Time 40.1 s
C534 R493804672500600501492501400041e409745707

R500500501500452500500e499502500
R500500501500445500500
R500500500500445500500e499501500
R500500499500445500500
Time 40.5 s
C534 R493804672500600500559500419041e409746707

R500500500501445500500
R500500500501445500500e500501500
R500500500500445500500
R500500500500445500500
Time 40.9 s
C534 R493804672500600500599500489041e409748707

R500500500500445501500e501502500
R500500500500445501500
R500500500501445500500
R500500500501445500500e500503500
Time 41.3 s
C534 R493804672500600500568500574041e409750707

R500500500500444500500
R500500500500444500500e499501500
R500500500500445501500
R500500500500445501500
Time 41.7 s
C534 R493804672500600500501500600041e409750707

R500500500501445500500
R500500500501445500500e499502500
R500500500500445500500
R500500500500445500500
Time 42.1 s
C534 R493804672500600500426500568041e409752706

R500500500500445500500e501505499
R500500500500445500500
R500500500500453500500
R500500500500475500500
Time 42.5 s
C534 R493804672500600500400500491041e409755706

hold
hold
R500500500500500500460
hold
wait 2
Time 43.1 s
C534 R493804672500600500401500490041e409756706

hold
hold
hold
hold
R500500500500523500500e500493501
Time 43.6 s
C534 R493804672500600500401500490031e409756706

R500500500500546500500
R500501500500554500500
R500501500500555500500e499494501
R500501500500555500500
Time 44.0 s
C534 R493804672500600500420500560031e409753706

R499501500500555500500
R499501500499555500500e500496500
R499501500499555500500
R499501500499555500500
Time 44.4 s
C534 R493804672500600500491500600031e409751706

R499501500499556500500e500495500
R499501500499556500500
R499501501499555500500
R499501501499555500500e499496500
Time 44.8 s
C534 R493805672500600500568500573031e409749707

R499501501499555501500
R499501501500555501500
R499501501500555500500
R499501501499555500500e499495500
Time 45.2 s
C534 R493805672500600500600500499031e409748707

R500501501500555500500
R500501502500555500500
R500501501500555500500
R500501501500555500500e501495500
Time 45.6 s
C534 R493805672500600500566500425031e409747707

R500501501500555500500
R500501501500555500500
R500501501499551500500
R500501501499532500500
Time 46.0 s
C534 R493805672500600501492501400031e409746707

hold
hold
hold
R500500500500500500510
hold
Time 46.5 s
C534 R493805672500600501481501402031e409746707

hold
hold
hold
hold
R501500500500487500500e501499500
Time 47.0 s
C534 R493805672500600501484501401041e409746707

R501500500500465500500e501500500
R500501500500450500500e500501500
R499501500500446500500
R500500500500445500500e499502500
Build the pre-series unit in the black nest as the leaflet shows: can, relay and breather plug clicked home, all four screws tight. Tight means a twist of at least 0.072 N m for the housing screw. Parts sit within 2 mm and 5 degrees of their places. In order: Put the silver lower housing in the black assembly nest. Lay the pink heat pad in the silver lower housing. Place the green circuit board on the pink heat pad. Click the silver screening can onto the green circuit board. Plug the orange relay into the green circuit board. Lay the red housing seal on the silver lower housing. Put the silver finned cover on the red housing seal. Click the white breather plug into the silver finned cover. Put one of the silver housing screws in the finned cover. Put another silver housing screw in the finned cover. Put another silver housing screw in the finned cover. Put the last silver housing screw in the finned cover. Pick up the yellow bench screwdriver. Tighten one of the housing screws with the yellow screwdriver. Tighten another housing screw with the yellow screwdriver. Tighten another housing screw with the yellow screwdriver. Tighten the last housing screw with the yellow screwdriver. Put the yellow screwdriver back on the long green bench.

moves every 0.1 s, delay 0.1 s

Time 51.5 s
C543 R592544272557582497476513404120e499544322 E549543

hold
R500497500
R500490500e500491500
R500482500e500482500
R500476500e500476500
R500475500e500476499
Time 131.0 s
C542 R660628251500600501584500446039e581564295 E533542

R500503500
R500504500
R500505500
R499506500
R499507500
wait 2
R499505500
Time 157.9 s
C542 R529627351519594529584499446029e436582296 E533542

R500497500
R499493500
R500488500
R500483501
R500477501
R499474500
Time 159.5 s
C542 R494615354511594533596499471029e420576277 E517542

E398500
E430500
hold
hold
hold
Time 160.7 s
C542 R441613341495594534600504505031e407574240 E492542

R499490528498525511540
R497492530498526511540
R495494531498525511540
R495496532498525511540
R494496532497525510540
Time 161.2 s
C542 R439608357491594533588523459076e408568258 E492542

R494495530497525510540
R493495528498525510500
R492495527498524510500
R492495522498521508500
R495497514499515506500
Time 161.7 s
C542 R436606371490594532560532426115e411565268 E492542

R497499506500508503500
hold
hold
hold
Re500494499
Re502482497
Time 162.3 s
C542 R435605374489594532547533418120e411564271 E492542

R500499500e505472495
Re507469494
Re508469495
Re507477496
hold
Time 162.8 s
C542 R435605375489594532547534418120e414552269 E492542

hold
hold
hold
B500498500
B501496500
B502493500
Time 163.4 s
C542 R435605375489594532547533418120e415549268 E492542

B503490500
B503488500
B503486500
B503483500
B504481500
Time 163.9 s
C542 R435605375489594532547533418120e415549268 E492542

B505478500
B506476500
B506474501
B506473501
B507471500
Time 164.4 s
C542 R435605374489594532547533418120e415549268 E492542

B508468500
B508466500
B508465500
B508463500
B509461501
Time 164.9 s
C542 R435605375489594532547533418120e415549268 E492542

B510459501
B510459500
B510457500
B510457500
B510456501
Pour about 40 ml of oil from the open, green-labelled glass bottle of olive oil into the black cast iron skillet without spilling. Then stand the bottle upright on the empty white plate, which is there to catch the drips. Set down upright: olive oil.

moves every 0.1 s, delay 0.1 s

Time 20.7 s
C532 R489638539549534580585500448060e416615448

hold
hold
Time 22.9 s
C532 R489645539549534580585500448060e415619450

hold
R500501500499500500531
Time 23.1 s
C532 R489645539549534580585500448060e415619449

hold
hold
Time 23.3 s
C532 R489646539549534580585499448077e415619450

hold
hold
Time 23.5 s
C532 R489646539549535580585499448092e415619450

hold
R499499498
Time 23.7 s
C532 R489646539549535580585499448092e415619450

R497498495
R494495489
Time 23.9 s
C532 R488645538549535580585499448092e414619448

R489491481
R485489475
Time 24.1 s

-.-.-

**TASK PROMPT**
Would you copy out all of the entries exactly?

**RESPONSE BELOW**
Time 40.1 s
C534 R493804672500600501492501400041e409745707

R500500501500452500500e499502500
R500500501500445500500
R500500500500445500500e499501500
R500500499500445500500
Time 40.5 s
C534 R493804672500600500559500419041e409746707

R500500500501445500500
R500500500501445500500e500501500
R500500500500445500500
R500500500500445500500
Time 40.9 s
C534 R493804672500600500599500489041e409748707

R500500500500445501500e501502500
R500500500500445501500
R500500500501445500500
R500500500501445500500e500503500
Time 41.3 s
C534 R493804672500600500568500574041e409750707

R500500500500444500500
R500500500500444500500e499501500
R500500500500445501500
R500500500500445501500
Time 41.7 s
C534 R493804672500600500501500600041e409750707

R500500500501445500500
R500500500501445500500e499502500
R500500500500445500500
R500500500500445500500
Time 42.1 s
C534 R493804672500600500426500568041e409752706

R500500500500445500500e501505499
R500500500500445500500
R500500500500453500500
R500500500500475500500
Time 42.5 s
C534 R493804672500600500400500491041e409755706

hold
hold
R500500500500500500460
hold
wait 2
Time 43.1 s
C534 R493804672500600500401500490041e409756706

hold
hold
hold
hold
R500500500500523500500e500493501
Time 43.6 s
C534 R493804672500600500401500490031e409756706

R500500500500546500500
R500501500500554500500
R500501500500555500500e499494501
R500501500500555500500
Time 44.0 s
C534 R493804672500600500420500560031e409753706

R499501500500555500500
R499501500499555500500e500496500
R499501500499555500500
R499501500499555500500
Time 44.4 s
C534 R493804672500600500491500600031e409751706

R499501500499556500500e500495500
R499501500499556500500
R499501501499555500500
R499501501499555500500e499496500
Time 44.8 s
C534 R493805672500600500568500573031e409749707

R499501501499555501500
R499501501500555501500
R499501501500555500500
R499501501499555500500e499495500
Time 45.2 s
C534 R493805672500600500600500499031e409748707

R500501501500555500500
R500501502500555500500
R500501501500555500500
R500501501500555500500e501495500
Time 45.6 s
C534 R493805672500600500566500425031e409747707

R500501501500555500500
R500501501500555500500
R500501501499551500500
R500501501499532500500
Time 46.0 s
C534 R493805672500600501492501400031e409746707

hold
hold
hold
R500500500500500500510
hold
Time 46.5 s
C534 R493805672500600501481501402031e409746707

hold
hold
hold
hold
R501500500500487500500e501499500
Time 47.0 s
C534 R493805672500600501484501401041e409746707

R501500500500465500500e501500500
R500501500500450500500e500501500
R499501500500446500500
R500500500500445500500e499502500
Build the pre-series unit in the black nest as the leaflet shows: can, relay and breather plug clicked home, all four screws tight. Tight means a twist of at least 0.072 N m for the housing screw. Parts sit within 2 mm and 5 degrees of their places. In order: Put the silver lower housing in the black assembly nest. Lay the pink heat pad in the silver lower housing. Place the green circuit board on the pink heat pad. Click the silver screening can onto the green circuit board. Plug the orange relay into the green circuit board. Lay the red housing seal on the silver lower housing. Put the silver finned cover on the red housing seal. Click the white breather plug into the silver finned cover. Put one of the silver housing screws in the finned cover. Put another silver housing screw in the finned cover. Put another silver housing screw in the finned cover. Put the last silver housing screw in the finned cover. Pick up the yellow bench screwdriver. Tighten one of the housing screws with the yellow screwdriver. Tighten another housing screw with the yellow screwdriver. Tighten another housing screw with the yellow screwdriver. Tighten the last housing screw with the yellow screwdriver. Put the yellow screwdriver back on the long green bench.

moves every 0.1 s, delay 0.1 s

Time 51.5 s
C543 R592544272557582497476513404120e499544322 E549543

hold
R500497500
R500490500e500491500
R500482500e500482500
R500476500e500476500
R500475500e500476499
Time 131.0 s
C542 R660628251500600501584500446039e581564295 E533542

R500503500
R500504500
R500505500
R499506500
R499507500
wait 2
R499505500
Time 157.9 s
C542 R529627351519594529584499446029e436582296 E533542

R500497500
R499493500
R500488500
R500483501
R500477501
R499474500
Time 159.5 s
C542 R494615354511594533596499471029e420576277 E517542

E398500
E430500
hold
hold
hold
Time 160.7 s
C542 R441613341495594534600504505031e407574240 E492542

R499490528498525511540
R497492530498526511540
R495494531498525511540
R495496532498525511540
R494496532497525510540
Time 161.2 s
C542 R439608357491594533588523459076e408568258 E492542

R494495530497525510540
R493495528498525510500
R492495527498524510500
R492495522498521508500
R495497514499515506500
Time 161.7 s
C542 R436606371490594532560532426115e411565268 E492542

R497499506500508503500
hold
hold
hold
Re500494499
Re502482497
Time 162.3 s
C542 R435605374489594532547533418120e411564271 E492542

R500499500e505472495
Re507469494
Re508469495
Re507477496
hold
Time 162.8 s
C542 R435605375489594532547534418120e414552269 E492542

hold
hold
hold
B500498500
B501496500
B502493500
Time 163.4 s
C542 R435605375489594532547533418120e415549268 E492542

B503490500
B503488500
B503486500
B503483500
B504481500
Time 163.9 s
C542 R435605375489594532547533418120e415549268 E492542

B505478500
B506476500
B506474501
B506473501
B507471500
Time 164.4 s
C542 R435605374489594532547533418120e415549268 E492542

B508468500
B508466500
B508465500
B508463500
B509461501
Time 164.9 s
C542 R435605375489594532547533418120e415549268 E492542

B510459501
B510459500
B510457500
B510457500
B510456501
Pour about 40 ml of oil from the open, green-labelled glass bottle of olive oil into the black cast iron skillet without spilling. Then stand the bottle upright on the empty white plate, which is there to catch the drips. Set down upright: olive oil.

moves every 0.1 s, delay 0.1 s

Time 20.7 s
C532 R489638539549534580585500448060e416615448

hold
hold
Time 22.9 s
C532 R489645539549534580585500448060e415619450

hold
R500501500499500500531
Time 23.1 s
C532 R489645539549534580585500448060e415619449

hold
hold
Time 23.3 s
C532 R489646539549534580585499448077e415619450

hold
hold
Time 23.5 s
C532 R489646539549535580585499448092e415619450

hold
R499499498
Time 23.7 s
C532 R489646539549535580585499448092e415619450

R497498495
R494495489
Time 23.9 s
C532 R488645538549535580585499448092e414619448

R489491481
R485489475
Time 24.1 s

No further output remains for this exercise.